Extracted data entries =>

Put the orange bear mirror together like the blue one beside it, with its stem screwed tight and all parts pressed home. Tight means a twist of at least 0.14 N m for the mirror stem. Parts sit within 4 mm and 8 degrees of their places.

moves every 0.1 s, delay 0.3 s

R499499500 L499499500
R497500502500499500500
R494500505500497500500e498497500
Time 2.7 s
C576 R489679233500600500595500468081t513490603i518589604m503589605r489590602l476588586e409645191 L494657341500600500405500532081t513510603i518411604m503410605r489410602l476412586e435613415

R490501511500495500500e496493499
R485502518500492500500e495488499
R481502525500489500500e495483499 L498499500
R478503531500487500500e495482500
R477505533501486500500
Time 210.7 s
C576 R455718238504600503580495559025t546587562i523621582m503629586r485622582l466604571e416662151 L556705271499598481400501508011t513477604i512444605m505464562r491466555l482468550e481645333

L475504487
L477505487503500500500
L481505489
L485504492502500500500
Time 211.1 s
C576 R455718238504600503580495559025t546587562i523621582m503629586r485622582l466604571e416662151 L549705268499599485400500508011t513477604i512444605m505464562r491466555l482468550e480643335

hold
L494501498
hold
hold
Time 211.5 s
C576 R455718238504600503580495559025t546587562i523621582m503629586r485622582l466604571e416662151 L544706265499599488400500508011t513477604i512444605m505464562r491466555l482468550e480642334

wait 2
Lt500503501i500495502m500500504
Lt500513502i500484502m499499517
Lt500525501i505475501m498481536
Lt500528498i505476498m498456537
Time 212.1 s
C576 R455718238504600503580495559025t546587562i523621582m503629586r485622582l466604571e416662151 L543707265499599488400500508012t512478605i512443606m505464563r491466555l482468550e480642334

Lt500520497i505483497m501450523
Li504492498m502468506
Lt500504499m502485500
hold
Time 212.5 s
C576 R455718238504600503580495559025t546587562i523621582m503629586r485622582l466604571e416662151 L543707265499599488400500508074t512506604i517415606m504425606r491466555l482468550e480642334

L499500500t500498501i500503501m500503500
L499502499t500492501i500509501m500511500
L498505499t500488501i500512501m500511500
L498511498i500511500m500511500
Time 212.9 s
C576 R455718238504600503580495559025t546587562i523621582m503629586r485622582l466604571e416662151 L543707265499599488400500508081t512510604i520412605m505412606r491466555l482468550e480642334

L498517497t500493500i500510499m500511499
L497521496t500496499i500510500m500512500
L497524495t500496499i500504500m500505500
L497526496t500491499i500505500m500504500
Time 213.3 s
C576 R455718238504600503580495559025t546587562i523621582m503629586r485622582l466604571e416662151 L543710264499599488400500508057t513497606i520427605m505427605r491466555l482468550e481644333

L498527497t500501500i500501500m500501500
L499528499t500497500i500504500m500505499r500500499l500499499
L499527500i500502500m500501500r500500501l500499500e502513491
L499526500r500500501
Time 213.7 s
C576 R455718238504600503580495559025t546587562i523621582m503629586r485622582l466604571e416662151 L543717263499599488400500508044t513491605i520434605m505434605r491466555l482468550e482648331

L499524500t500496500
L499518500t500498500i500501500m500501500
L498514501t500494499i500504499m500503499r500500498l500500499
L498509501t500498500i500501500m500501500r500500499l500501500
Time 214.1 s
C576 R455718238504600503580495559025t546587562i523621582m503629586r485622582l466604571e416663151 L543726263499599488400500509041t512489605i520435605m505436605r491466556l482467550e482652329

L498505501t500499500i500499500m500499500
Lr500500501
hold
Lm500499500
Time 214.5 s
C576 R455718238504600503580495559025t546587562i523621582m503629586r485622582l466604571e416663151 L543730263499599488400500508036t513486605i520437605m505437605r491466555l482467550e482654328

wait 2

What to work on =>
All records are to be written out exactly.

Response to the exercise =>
Put the orange bear mirror together like the blue one beside it, with its stem screwed tight and all parts pressed home. Tight means a twist of at least 0.14 N m for the mirror stem. Parts sit within 4 mm and 8 degrees of their places.

moves every 0.1 s, delay 0.3 s

R499499500 L499499500
R497500502500499500500
R494500505500497500500e498497500
Time 2.7 s
C576 R489679233500600500595500468081t513490603i518589604m503589605r489590602l476588586e409645191 L494657341500600500405500532081t513510603i518411604m503410605r489410602l476412586e435613415

R490501511500495500500e496493499
R485502518500492500500e495488499
R481502525500489500500e495483499 L498499500
R478503531500487500500e495482500
R477505533501486500500
Time 210.7 s
C576 R455718238504600503580495559025t546587562i523621582m503629586r485622582l466604571e416662151 L556705271499598481400501508011t513477604i512444605m505464562r491466555l482468550e481645333

L475504487
L477505487503500500500
L481505489
L485504492502500500500
Time 211.1 s
C576 R455718238504600503580495559025t546587562i523621582m503629586r485622582l466604571e416662151 L549705268499599485400500508011t513477604i512444605m505464562r491466555l482468550e480643335

hold
L494501498
hold
hold
Time 211.5 s
C576 R455718238504600503580495559025t546587562i523621582m503629586r485622582l466604571e416662151 L544706265499599488400500508011t513477604i512444605m505464562r491466555l482468550e480642334

wait 2
Lt500503501i500495502m500500504
Lt500513502i500484502m499499517
Lt500525501i505475501m498481536
Lt500528498i505476498m498456537
Time 212.1 s
C576 R455718238504600503580495559025t546587562i523621582m503629586r485622582l466604571e416662151 L543707265499599488400500508012t512478605i512443606m505464563r491466555l482468550e480642334

Lt500520497i505483497m501450523
Li504492498m502468506
Lt500504499m502485500
hold
Time 212.5 s
C576 R455718238504600503580495559025t546587562i523621582m503629586r485622582l466604571e416662151 L543707265499599488400500508074t512506604i517415606m504425606r491466555l482468550e480642334

L499500500t500498501i500503501m500503500
L499502499t500492501i500509501m500511500
L498505499t500488501i500512501m500511500
L498511498i500511500m500511500
Time 212.9 s
C576 R455718238504600503580495559025t546587562i523621582m503629586r485622582l466604571e416662151 L543707265499599488400500508081t512510604i520412605m505412606r491466555l482468550e480642334

L498517497t500493500i500510499m500511499
L497521496t500496499i500510500m500512500
L497524495t500496499i500504500m500505500
L497526496t500491499i500505500m500504500
Time 213.3 s
C576 R455718238504600503580495559025t546587562i523621582m503629586r485622582l466604571e416662151 L543710264499599488400500508057t513497606i520427605m505427605r491466555l482468550e481644333

L498527497t500501500i500501500m500501500
L499528499t500497500i500504500m500505499r500500499l500499499
L499527500i500502500m500501500r500500501l500499500e502513491
L499526500r500500501
Time 213.7 s
C576 R455718238504600503580495559025t546587562i523621582m503629586r485622582l466604571e416662151 L543717263499599488400500508044t513491605i520434605m505434605r491466555l482468550e482648331

L499524500t500496500
L499518500t500498500i500501500m500501500
L498514501t500494499i500504499m500503499r500500498l500500499
L498509501t500498500i500501500m500501500r500500499l500501500
Time 214.1 s
C576 R455718238504600503580495559025t546587562i523621582m503629586r485622582l466604571e416663151 L543726263499599488400500509041t512489605i520435605m505436605r491466556l482467550e482652329

L498505501t500499500i500499500m500499500
Lr500500501
hold
Lm500499500
Time 214.5 s
C576 R455718238504600503580495559025t546587562i523621582m503629586r485622582l466604571e416663151 L543730263499599488400500508036t513486605i520437605m505437605r491466555l482467550e482654328

wait 2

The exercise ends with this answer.